In an earlier post, I mentioned my attendance at one day of a conference in Hannover Germany called “Commons, Users, Service Providers: Internet (Self-)Regulation and Copyright.” The theme on the day (March 18, 2010) that I attended was “Commons-Free Software, Free Content, Open Access.” Now that I am trying to catchup on a a year’s worth of academic loose ends (our semester is just now ending) I wish that I could offer a fuller report of the conference. I think that I will need to settle for a comment or two and a word of thanks.
I especially benefited from a couple of presentations. One of these was “GNU GPL Version 3: The Law Making Process” by Eben Moglen, a professor of law at Columbia University. Professor Moglen has been very involved in the development of the GPL and he spoke of it in light of the ways that such arrangements represent a kind of non-governmental international law-making framework. He described the approach used in GPL3 as emphasizing new and general language that does not provoke default assumptions in any particular national jurisdiction. Other presenters spoke of other pathways toward internationalizing other IP/copyleft instruments. He was ill and unable to attend in person but prepared a very remarkable video that he sent to the conference. I hope that it is placed online as it would standalone very well even though it addressed the conference and conferees directly.
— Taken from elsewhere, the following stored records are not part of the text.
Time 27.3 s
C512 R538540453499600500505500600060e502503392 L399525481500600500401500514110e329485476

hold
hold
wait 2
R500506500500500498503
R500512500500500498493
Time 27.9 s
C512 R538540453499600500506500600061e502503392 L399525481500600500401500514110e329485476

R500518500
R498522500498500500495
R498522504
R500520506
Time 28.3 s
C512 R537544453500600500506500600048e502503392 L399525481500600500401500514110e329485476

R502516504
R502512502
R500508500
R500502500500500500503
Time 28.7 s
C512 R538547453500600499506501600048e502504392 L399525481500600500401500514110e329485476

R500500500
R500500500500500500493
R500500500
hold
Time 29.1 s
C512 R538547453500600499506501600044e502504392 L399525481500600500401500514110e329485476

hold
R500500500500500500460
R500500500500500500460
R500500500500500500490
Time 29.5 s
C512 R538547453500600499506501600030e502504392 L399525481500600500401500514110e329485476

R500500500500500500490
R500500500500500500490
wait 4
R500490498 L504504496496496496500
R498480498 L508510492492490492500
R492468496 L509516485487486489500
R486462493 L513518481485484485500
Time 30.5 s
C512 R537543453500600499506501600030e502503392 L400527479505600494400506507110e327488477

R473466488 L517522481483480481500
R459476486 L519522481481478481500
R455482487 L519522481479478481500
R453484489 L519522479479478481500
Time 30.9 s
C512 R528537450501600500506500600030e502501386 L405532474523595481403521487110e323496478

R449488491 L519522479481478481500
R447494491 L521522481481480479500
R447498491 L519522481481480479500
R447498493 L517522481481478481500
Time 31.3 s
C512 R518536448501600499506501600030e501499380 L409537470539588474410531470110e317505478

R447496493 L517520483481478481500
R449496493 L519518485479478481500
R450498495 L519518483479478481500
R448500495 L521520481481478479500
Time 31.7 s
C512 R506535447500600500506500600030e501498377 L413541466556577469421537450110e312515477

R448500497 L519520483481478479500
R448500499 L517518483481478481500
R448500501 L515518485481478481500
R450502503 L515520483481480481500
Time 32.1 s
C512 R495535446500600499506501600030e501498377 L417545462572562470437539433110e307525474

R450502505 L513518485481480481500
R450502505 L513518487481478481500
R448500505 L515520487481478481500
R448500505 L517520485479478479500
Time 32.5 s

The two other presentations that I will mention were “Creative Commons International: Achievements and Perspectives” by Catharina Maracke and “Linux, Wikipedia and Other Networks: Governed by Bilateral Contracts, Corporations, or Something in Between?” by Dan Wielsch. Professor Maracke is the former director of Creative Commons International. She is now teaching at Keio University in Japan. He talk was a great overview of the approach that has been taken in internationalizing the Creative Commons toolkit. In contrast to the GPL, this has involved creating local versions for each national jurisdiction. Professor Wielsch teaches at the University of Cologne and his talk described research on the evolution of community governance in massive collaborative content production projects such as Wikipedia. While a subject that numerous people have been discussing in recent years, his presentation was clear and effective. As a non-specialist I learned a lot from it and from many of the presentations.
(Strangely, the area where I had the most background–open access–was the focus for the only presentation that, it seemed to me, was the most out of sync with the spirit of the day’s discussions and most contrary with my own understandings and views of the topic.)
As the first formal academic conference that I have ever attended in Germany, the even was very instructive. While mostly native German-speakers, the audience and presenters controlled and used perfect English. I both appreciated this fact (at a practical level) and found it a source of guilt (as an advocate of linguistic and cultural diversity).
I was in Germany as a guest of the DFG Cultural Property Research Group at the University of Göttingen and was hosted at the Hannover Conference by Mr. Philipp Zimbehl and Professor Dr. Gerald Spindler. I wish to extend my appreciation to them and to my overall hosts Professor Dr. Regina Bendix and Ms. Arnika Peselmann.